Will there be a mobile business in your future?

On a recent shopping trip, I went to three separate stores to find an unusual product. But with each in-store experience I tracked down a sales clerk and they told me about an option that either wasn’t apparent to most customers, or that I hadn’t considered.

Yes, the online retail is stealing a growing percentage of business, but people-to-people interactions still matters. However, it’s mattering less, and pricing competition is making the people-to-people option a luxury.

When it comes to retail, consumers are in control. They decide what to buy, where to buy, when to buy, and how much they’re willing to spend.

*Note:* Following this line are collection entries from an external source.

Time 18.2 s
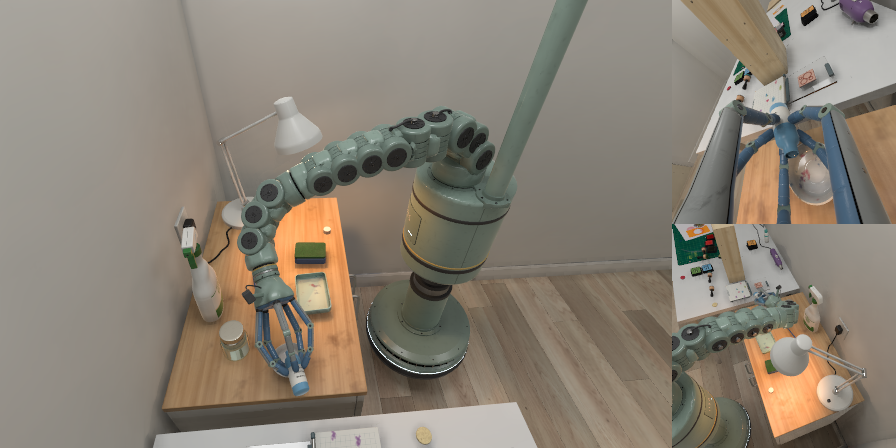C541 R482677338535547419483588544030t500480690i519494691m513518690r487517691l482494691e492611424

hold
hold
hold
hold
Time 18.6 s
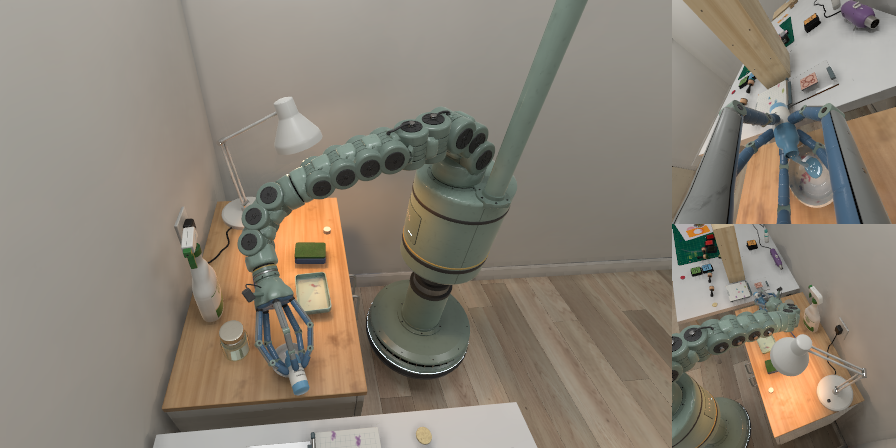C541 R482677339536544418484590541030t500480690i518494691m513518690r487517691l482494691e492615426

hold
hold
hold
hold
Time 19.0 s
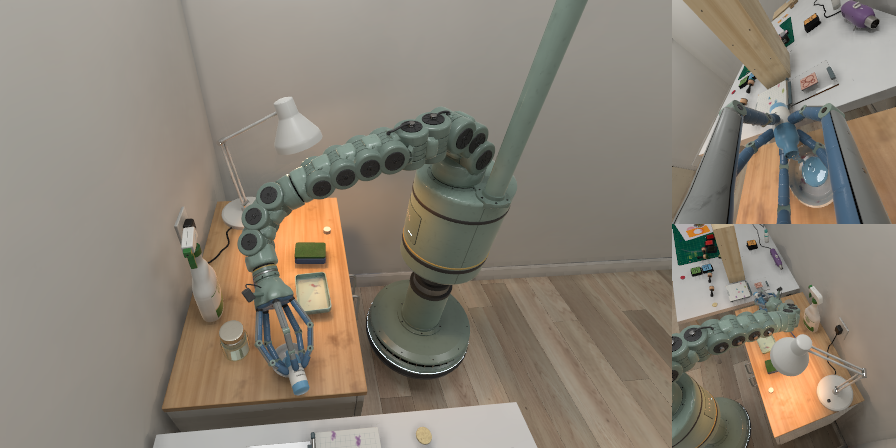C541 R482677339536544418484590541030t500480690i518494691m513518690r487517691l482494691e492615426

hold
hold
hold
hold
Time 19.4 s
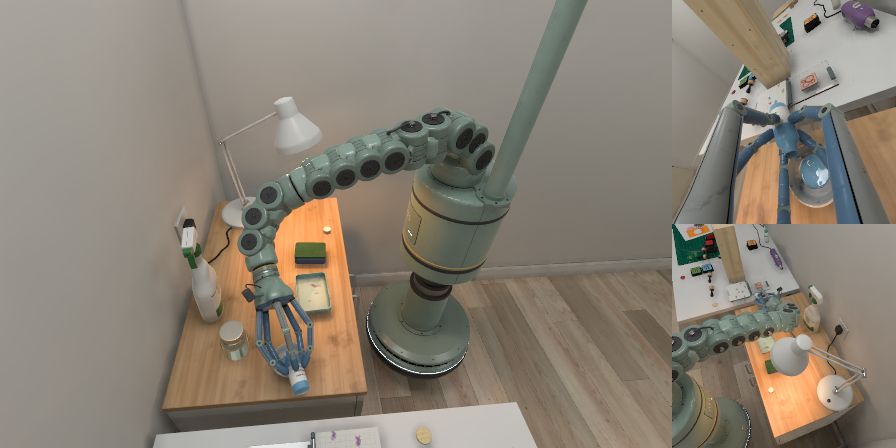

In a connected world, where information is fluid and transparent, retailers must become actively engaged in the global conversation. If not, their customers will begin the conversations without them.

Physical stores still provide the best way to create a high-value relationship with customers that add to the brand experience, but in addition to online sales, they will soon find new competition in the form of mobile storefronts.

As the driverless era kicks into high gear, our thinking about proximity, place, and location will also shift. Will bricks and mortar retail survive? Yes, in some form, but it may end up far different than anything you can imagine.